Na ocasião de assinatura do protocolo de Ouro Preto, os Estados Partes sabiam que a meta de transformar o MERCOSUL em um mercado comum, no prazo estabelecido no Tratado de Assunção, seria impossível. Para não perder a credibilidade do acordo por conta do descumprimento da meta estabelecida21, eles optaram por aprovar a união aduaneira (ainda que incompleta), a solução foi aceitar taxas diferenciadas, sendo mantidas algumas exceções, as quais foram sendo alteradas ao longo do tempo (KUME e PIANI, 2011).

Quatro anos após o Protocolo de Ouro Preto, foi assinado em 1998, o Protocolo de Ushuaia, que trouxe uma dimensão diplomática para o MERCOSUL, pois os protocolos anteriores tratavam estritamente do caráter comercial das relações entre o MERCOSUL e os países vizinhos. Com o Protocolo de Ushuaia passou-se a defender o compromisso democrático como fundamental para o andamento dos acordos de integração, que incluiu além dos Estados Partes, o Chile e a Bolívia.

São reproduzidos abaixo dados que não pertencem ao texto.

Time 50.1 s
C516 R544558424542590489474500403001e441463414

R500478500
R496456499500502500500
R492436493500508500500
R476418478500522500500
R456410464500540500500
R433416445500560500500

O Protocolo de Ushuaia estabeleceu as medidas que devem ser aplicadas aos países mencionados caso haja quebra com o compromisso diplomático. As medidas estabelecidas no artigo 5º do protocolo compreendem desde a suspensão do direito de participar dos órgãos do MERCOSUL, até a suspensão dos direitos e deveres que envolvem o processo de integração.

19

A união aduaneira caracteriza-se pelo estabelecimento de uma tarifa externa comum para as mercadorias importadas, além da criação de uma zona de livre circulação das mercadorias dos países que fazem parte do acordo. O MERCOSUL é considerado uma união aduaneira imperfeita, pois mantém uma lista de exceções na tarifa de importação, ou seja, um mesmo tipo de mercadoria pode ter diferentes taxas de importação dependendo do país que a importou. Além disso, não houve a criação de uma zona de livre circulação de mercadorias, já que elas têm salvaguardas para entrar nos países (medidas compensatórias para a manutenção da produção interna de um país, a fim de aumentar sua competitividade perante os demais, caso exista risco de prejuízo em decorrência do aumento das importações), mesmo tendo sido produzidas por um dos Estados Partes.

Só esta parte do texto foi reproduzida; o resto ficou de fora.